James Bennett shares a major landmark addition to the Islamic art collection

A remarkable garment recently gifted to the collection by 
Max Carter, AO, is Talismanic shirt, currently on display in the exhibition No god but God: The art of Islam. This cotton textile, which is testimony to the fervour of religious devotion as a source of inspiration for Muslim artists, dates from the late Ottoman period in Turkey. Elaborately painted with scriptural texts in a variety of calligraphic styles, including thuluth, kufic and naskh, the garment also features talismanic diagrams on both its front and back.

An initial inspection of the black, red and gold inscriptions revealed that the texts include customary invocations, such as the Bismallah – ‘In the name of God, the Most Merciful, the Most Compassionate’ – prayers and Quranic verses. The most prominent inscriptions on the front of the garment are the word ‘Allah’ framed in large medallions, as well as His Ninety-Nine Names, written in gold in red, blue and green circles
 with gilt highlights. The word ‘Allah’, which may be translated as ‘The God’, has profound significance in Islam due to the monotheistic and aniconic nature of the religion, which forbids figurative depiction of the Divine. The power of His name is such that the great mystic poet Jalal al-Din Muhammad Rumi (1207–1273) wrote:

Someone who pronounces His name,
his bones don’t decay in the grave.

Talismanic garments inscribed with Qur’anic texts and geometric diagrams have a long history in Islam. Believers regard the Arabic script, even when too stylised or too small to be meaningfully read, as possessing unique apotropaic powers. Being the language of the Divine Revelation, it protects against evil or misfortune. Indeed, the Qur’an is said to be untranslatable into any other language, since God’s message was delivered in Arabic to the Prophet Muhammad (571–632 CE) through the angel Jibril (Gabriel). Such is the potency of the script that Muslim tradition has long attributed magical power to each individual letter of the Arabic alphabet and its associated sound.

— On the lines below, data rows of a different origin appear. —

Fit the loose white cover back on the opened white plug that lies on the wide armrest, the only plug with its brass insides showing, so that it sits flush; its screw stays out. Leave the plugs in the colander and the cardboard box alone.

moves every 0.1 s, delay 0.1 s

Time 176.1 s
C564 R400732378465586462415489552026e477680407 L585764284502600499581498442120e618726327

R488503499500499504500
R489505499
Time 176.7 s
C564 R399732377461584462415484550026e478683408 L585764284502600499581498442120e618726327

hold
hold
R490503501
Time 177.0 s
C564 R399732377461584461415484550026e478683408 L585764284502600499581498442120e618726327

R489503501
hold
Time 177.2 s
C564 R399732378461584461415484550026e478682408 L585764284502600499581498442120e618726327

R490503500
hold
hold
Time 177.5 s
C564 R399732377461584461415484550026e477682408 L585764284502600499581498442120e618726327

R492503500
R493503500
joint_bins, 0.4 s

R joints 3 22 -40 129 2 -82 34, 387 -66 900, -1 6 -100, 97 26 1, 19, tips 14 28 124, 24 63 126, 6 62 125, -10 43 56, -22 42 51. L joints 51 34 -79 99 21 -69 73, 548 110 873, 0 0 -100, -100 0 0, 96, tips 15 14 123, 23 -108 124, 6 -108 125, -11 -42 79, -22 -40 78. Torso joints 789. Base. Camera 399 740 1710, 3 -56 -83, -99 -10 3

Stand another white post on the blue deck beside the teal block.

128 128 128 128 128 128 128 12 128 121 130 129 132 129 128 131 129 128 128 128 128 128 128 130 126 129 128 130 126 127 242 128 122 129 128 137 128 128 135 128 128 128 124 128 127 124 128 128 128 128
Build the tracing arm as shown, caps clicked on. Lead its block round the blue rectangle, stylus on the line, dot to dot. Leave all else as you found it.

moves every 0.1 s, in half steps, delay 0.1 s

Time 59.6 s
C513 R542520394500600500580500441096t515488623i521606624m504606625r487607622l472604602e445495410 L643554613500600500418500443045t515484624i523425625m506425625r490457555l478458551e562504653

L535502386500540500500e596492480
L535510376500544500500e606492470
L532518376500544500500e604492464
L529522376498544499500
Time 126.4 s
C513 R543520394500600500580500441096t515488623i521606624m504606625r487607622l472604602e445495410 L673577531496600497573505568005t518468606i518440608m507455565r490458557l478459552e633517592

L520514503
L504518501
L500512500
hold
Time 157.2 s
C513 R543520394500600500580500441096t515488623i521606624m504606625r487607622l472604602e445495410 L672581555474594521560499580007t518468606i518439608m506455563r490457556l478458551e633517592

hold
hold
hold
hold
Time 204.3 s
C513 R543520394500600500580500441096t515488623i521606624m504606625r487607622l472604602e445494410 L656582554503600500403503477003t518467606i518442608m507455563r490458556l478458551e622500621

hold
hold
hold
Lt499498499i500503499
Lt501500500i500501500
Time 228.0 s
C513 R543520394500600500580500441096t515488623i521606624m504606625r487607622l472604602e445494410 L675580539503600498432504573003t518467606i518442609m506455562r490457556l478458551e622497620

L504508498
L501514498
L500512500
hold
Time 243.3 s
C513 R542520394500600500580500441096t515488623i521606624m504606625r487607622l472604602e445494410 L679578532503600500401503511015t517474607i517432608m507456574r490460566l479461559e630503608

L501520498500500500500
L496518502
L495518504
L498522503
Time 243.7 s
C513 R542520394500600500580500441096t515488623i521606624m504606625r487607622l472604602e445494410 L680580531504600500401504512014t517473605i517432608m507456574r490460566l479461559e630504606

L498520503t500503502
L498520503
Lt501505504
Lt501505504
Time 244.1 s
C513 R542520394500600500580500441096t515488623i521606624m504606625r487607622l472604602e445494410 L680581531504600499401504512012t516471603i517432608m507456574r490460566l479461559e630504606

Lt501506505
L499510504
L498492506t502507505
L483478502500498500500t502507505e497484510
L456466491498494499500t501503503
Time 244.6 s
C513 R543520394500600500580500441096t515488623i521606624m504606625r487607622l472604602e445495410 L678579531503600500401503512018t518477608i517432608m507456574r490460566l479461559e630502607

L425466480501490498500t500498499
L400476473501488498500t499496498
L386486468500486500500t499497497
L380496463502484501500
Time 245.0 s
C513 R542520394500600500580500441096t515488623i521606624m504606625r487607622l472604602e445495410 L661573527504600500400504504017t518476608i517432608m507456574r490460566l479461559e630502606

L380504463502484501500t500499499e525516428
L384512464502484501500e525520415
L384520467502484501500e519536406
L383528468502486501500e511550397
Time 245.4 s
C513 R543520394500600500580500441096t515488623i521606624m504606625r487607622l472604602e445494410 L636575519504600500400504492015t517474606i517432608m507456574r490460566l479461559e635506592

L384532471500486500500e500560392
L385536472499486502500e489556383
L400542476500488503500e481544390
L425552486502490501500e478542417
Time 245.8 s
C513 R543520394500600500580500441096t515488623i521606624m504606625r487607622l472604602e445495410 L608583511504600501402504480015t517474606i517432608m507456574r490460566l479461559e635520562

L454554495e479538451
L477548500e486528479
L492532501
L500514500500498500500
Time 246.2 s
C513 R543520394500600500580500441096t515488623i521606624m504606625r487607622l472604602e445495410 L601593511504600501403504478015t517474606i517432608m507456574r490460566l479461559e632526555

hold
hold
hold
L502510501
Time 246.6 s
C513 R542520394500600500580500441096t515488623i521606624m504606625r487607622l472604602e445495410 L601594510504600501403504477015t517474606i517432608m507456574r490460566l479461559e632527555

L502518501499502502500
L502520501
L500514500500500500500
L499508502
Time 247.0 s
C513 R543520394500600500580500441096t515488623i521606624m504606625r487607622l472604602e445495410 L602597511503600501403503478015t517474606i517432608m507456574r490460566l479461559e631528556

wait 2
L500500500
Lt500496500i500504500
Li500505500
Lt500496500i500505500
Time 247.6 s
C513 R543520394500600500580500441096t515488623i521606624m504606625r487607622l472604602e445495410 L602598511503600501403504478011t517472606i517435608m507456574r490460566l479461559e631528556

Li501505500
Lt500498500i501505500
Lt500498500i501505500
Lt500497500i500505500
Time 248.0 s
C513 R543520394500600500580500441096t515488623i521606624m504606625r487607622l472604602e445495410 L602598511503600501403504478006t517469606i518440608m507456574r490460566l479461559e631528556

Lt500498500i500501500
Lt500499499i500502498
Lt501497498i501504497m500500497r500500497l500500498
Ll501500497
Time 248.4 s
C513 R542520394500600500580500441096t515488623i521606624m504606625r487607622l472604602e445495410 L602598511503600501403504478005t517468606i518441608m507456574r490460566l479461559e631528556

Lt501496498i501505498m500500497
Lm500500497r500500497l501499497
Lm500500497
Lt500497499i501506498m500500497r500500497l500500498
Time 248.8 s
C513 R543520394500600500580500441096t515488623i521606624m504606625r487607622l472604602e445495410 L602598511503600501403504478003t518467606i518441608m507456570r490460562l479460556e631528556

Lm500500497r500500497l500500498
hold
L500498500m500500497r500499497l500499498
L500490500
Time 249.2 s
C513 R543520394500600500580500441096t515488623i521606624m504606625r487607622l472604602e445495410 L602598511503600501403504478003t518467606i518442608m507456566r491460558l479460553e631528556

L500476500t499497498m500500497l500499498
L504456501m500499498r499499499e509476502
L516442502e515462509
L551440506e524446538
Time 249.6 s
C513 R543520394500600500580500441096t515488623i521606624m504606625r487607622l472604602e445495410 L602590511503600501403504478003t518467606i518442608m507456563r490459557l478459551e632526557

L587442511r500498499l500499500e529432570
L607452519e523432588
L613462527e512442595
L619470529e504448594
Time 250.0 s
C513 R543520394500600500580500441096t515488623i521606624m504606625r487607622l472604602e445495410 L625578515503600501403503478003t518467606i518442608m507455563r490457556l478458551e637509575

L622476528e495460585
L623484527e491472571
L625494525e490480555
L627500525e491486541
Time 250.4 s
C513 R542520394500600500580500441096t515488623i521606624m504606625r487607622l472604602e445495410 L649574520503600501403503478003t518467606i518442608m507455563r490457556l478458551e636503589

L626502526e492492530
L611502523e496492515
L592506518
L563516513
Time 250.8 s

Geometric configurations also form an important visual element on Talismanic shirt. Islam’s fascination with geometry derives from early Greek mathematics and a belief in the supernatural potency of numbers. Several of the Shirt’s linear diagrams are in the form of the ‘endless knot’ motif, itself related to beliefs in talismanic protection. The ancient practice of making magical knots is documented in the Qur’an, with its reference to the black arts of ‘those who blow on knots’ (113:4).

This style of shirt was worn as part of Sufi mystical practices during the period of the Ottoman Empire (c.1299–1922 CE), as well as in a variety of other situations, for example, during war or illness. Talismanic shirt may be seen as the visual representation of certain Sufi devotional practices popular among Ottoman and other Muslims, such as the extended repetition (dhikr) of the Ninety-Nine Names. Further research on the complex textual composition of the shirt’s design may assist in identifying the particular Turkish Sufi order for which Talismanic shirt was made, perhaps Yasawiyya.

Talismanic shirt is a major landmark addition in the development of the Gallery’s collection of Islamic art and the only such garment in an Australian public collection. It is an eloquent example of the belief invested in the magical power of the Arabic text in the Qur’an and the prophylactic role of scripture in Islam.

James is Curator of Asian Art at AGSA. This article first appeared in AGSA Magazine Issue 37.